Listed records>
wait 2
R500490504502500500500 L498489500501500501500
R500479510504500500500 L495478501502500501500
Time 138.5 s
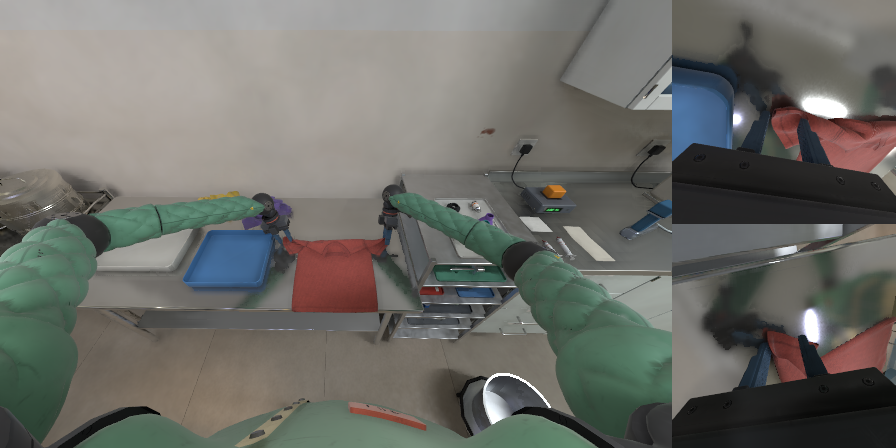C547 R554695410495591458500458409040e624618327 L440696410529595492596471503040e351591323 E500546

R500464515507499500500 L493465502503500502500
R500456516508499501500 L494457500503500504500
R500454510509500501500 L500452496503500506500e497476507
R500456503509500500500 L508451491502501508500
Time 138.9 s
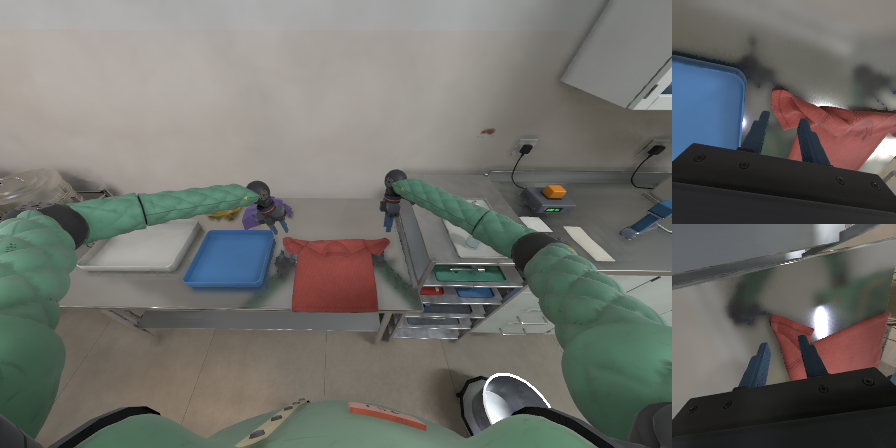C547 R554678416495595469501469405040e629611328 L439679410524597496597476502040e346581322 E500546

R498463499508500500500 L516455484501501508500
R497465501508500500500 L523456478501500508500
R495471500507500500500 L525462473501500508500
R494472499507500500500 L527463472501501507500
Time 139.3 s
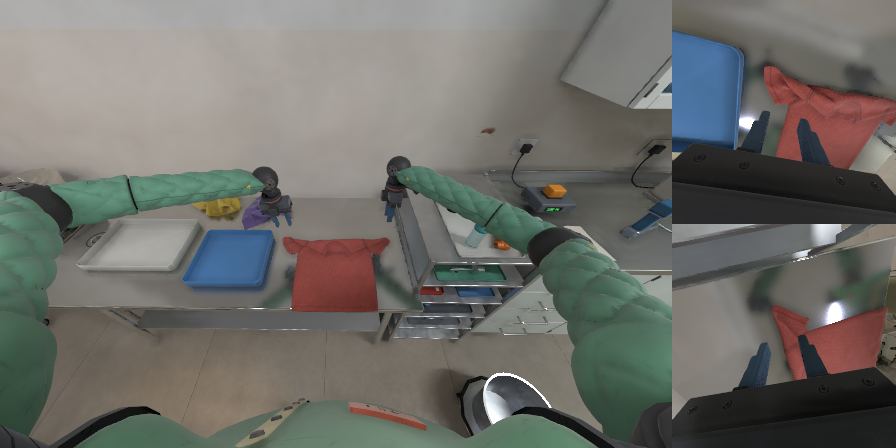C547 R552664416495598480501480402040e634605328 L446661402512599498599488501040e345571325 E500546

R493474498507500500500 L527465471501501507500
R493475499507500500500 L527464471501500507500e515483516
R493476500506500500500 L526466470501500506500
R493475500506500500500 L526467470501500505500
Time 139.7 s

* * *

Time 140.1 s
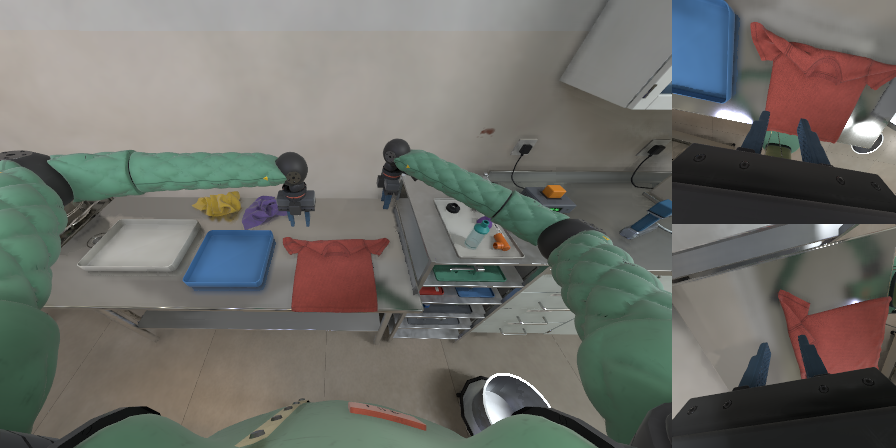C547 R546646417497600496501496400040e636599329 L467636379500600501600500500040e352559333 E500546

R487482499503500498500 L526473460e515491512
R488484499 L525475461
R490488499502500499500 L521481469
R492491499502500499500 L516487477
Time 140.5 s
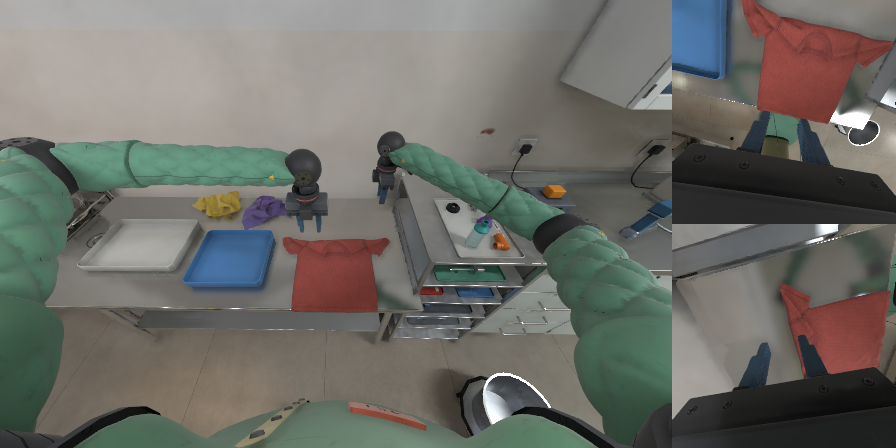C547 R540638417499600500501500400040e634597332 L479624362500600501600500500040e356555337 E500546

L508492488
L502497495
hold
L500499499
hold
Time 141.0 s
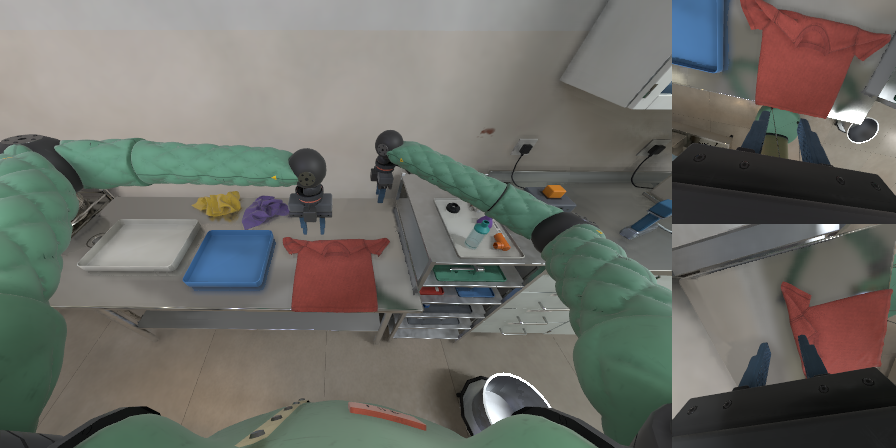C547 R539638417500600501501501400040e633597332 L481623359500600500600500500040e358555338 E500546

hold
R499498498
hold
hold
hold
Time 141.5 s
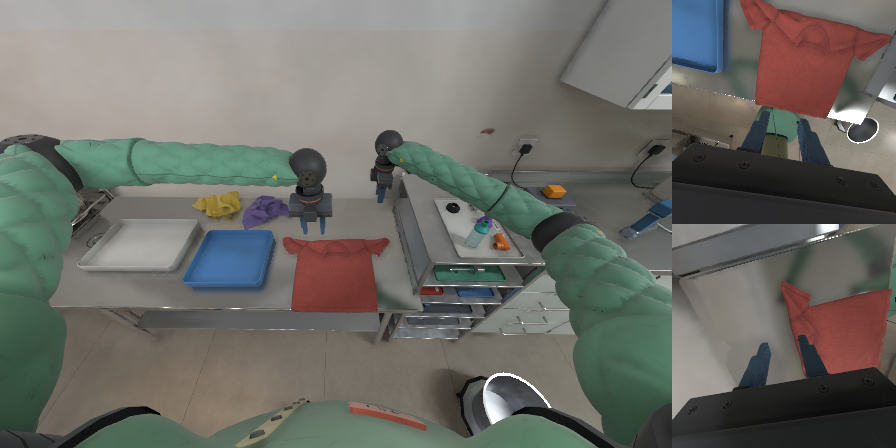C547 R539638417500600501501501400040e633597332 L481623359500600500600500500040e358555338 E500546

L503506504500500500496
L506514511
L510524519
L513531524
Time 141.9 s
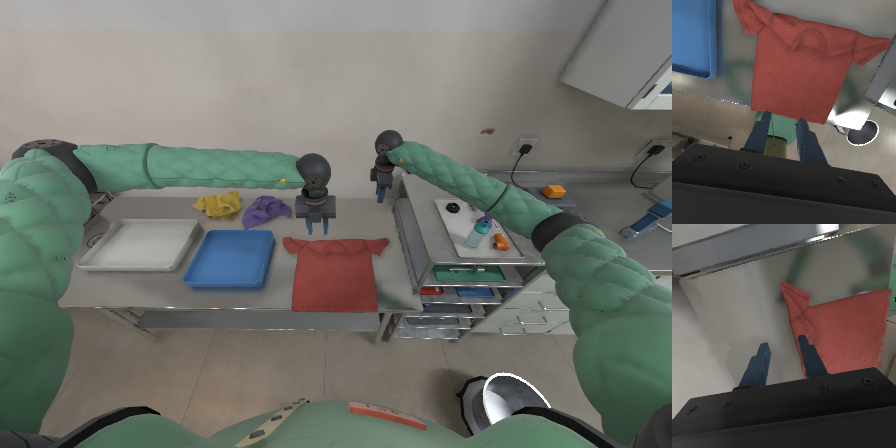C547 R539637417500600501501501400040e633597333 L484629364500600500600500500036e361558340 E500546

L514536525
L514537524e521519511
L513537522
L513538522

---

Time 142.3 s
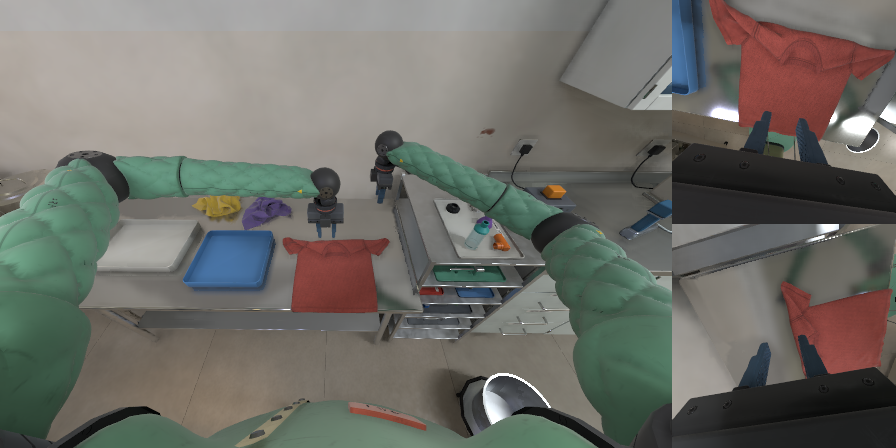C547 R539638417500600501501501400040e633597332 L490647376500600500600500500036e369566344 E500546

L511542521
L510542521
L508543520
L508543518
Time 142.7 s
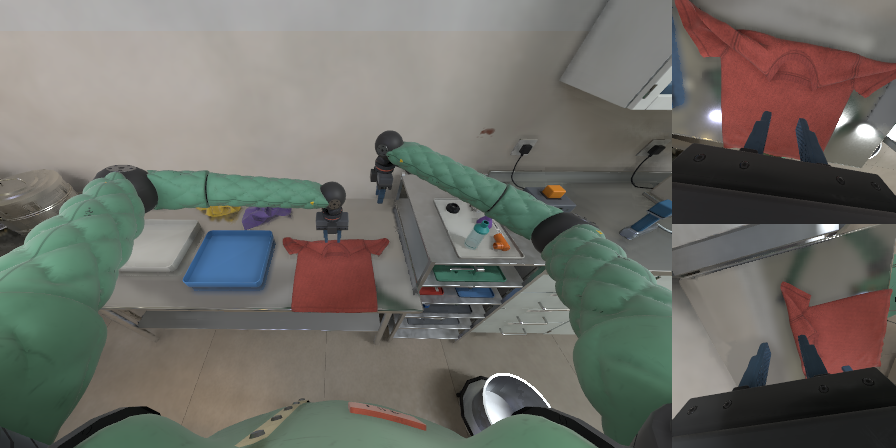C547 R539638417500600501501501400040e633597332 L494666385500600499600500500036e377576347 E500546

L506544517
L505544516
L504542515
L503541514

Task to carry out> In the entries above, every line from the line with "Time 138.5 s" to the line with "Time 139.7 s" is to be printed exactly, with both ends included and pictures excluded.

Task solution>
Time 138.5 s
C547 R554695410495591458500458409040e624618327 L440696410529595492596471503040e351591323 E500546

R500464515507499500500 L493465502503500502500
R500456516508499501500 L494457500503500504500
R500454510509500501500 L500452496503500506500e497476507
R500456503509500500500 L508451491502501508500
Time 138.9 s
C547 R554678416495595469501469405040e629611328 L439679410524597496597476502040e346581322 E500546

R498463499508500500500 L516455484501501508500
R497465501508500500500 L523456478501500508500
R495471500507500500500 L525462473501500508500
R494472499507500500500 L527463472501501507500
Time 139.3 s
C547 R552664416495598480501480402040e634605328 L446661402512599498599488501040e345571325 E500546

R493474498507500500500 L527465471501501507500
R493475499507500500500 L527464471501500507500e515483516
R493476500506500500500 L526466470501500506500
R493475500506500500500 L526467470501500505500
Time 139.7 s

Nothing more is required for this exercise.